We've heard, much of our lives, that they kill themselves in awesome numbers, most likely as an effect of months in the cold and dark, supplemented by significant quantities of hard liquor.
And that's probably true. (Those of you who have heard Father A.'s oft-repeated story about a winter bus trip through Lapland may insert it here. For the rest of you, the punchline is "Then I have an epiphany. 'The answer is so simple,' I said aloud. 'I'll kill myself! That will show them all' And I was on the next bus south to Rovaniemi.")
But the French live in a sunny Mediterranean climate, drinking wine and surrounded by masterpieces of art and culture. Yet they kill themselves at positively Nordic rates, and their numbers are climbing. So what gives?
Well, the Economist -- from which we stole this nifty bar graph - has a theory: It's the economy, stupid.
You see, the French suicides have a largely corporate mise-en-scene (you see what we did there, right? Actually using French, albeit a French cliche and without the accent which we're too lazy to find?):
A spate of attempted and successful suicides at France Telecom—many of them explicitly prompted by troubles at work—has sparked a national debate about life in the modern corporation. One man stabbed himself in the middle of a meeting (he survived). A woman leapt from a fourth-floor office window after sending a suicidal e-mail to her father: “I have decided to kill myself tonight…I can’t take the new reorganisation.” In all, 24 of the firm’s employees have taken their own lives since early 2008—and this grisly tally follows similar episodes at other pillars of French industry including Renault, Peugeot and EDF.
Holy *#@%. Glad we work for the Church, where job satisfaction is celestially high.
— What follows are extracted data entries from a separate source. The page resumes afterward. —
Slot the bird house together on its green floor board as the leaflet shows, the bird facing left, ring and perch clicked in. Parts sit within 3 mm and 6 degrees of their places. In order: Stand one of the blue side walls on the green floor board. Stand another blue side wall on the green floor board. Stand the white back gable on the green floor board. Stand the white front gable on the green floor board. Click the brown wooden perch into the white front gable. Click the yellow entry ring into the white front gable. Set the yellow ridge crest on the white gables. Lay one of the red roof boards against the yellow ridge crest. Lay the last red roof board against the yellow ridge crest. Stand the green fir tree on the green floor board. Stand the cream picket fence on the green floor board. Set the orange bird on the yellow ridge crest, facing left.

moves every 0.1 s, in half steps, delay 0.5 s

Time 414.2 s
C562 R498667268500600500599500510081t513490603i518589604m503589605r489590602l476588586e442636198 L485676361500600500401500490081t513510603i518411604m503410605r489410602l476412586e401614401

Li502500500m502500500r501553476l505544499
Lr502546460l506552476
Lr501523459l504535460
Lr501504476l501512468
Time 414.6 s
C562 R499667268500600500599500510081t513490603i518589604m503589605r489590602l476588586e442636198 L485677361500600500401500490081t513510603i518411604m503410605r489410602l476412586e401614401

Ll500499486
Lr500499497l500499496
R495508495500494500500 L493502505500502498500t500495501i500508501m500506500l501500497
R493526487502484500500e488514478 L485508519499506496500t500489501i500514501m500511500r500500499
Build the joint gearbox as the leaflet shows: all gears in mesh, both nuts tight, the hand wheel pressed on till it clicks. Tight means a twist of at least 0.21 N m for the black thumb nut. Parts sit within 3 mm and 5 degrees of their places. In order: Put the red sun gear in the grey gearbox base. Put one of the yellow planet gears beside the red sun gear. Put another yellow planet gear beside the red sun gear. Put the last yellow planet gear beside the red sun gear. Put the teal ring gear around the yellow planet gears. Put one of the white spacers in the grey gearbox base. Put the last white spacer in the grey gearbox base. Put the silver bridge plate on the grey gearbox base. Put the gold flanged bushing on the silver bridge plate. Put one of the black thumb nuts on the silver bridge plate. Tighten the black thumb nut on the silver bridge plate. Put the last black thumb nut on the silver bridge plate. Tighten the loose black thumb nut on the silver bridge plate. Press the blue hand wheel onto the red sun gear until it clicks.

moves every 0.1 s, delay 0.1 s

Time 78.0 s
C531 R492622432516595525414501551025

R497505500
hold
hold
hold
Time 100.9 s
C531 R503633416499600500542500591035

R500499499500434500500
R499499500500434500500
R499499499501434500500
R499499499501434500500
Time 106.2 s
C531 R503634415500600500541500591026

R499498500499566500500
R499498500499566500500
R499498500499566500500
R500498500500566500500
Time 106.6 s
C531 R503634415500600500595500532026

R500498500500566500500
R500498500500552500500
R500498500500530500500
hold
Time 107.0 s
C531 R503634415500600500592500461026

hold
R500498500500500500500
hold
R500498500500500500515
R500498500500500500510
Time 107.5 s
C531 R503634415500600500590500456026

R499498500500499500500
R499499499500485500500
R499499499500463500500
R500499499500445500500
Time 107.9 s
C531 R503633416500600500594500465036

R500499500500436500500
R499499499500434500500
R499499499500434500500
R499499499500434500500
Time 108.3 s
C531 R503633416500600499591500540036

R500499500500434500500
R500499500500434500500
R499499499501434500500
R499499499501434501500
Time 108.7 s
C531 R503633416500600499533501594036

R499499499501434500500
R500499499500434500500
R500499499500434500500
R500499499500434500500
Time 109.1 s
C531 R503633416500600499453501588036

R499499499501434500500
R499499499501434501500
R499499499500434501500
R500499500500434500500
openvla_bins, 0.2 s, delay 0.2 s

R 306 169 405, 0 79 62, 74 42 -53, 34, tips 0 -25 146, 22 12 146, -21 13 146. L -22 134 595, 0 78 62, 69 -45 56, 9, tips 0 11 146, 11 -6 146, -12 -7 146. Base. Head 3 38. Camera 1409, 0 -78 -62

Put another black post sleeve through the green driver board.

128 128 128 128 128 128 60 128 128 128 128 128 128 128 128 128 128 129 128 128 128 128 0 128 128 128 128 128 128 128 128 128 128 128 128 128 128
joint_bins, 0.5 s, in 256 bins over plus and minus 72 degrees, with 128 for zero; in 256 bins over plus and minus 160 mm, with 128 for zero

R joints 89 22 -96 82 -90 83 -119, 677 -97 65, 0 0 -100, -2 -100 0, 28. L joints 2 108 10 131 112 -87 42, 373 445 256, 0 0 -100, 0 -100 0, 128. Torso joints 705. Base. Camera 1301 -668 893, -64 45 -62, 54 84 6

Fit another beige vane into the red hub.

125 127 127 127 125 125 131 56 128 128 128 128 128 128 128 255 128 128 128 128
The main culprit, per the Economist's columnist "Schumpeter," is the recession, which "is destroying jobs at a startling rate." Then follow the drive to improve productivity -- "Taylorism" -- and finally, one that seems more subtle, and therefore more noteworthy:
[T]he mixed messages that companies send about loyalty and commitment. Many firms—particularly successful ones—demand extraordinary dedication from their employees. (Microsoft, according to an old joke, offers flexitime: “You can work any 18-hour shift that you want.”) Some provide perks that are intended to make the office feel like a second home. But companies also reserve the right to trim their workforce at the first sign of trouble. Most employees understand that their firms do not feel much responsibility to protect jobs. But they nevertheless find it wrenching to leave a post that has consumed so much of their lives.
This, we think, is important. The ping-pong table in the breakroom, the fully-stocked fridge and even the babysitting service -- among the widely publicized perks of Silicon Valley -- simply do not compensate for the loss of job security. On the contrary, because they are symbols of the extraordinary dedication demanded by those firms, they quickly become symbols of how employees have sacrificed so much of their lives for an employer which treats them not as human beings but as disposable objects.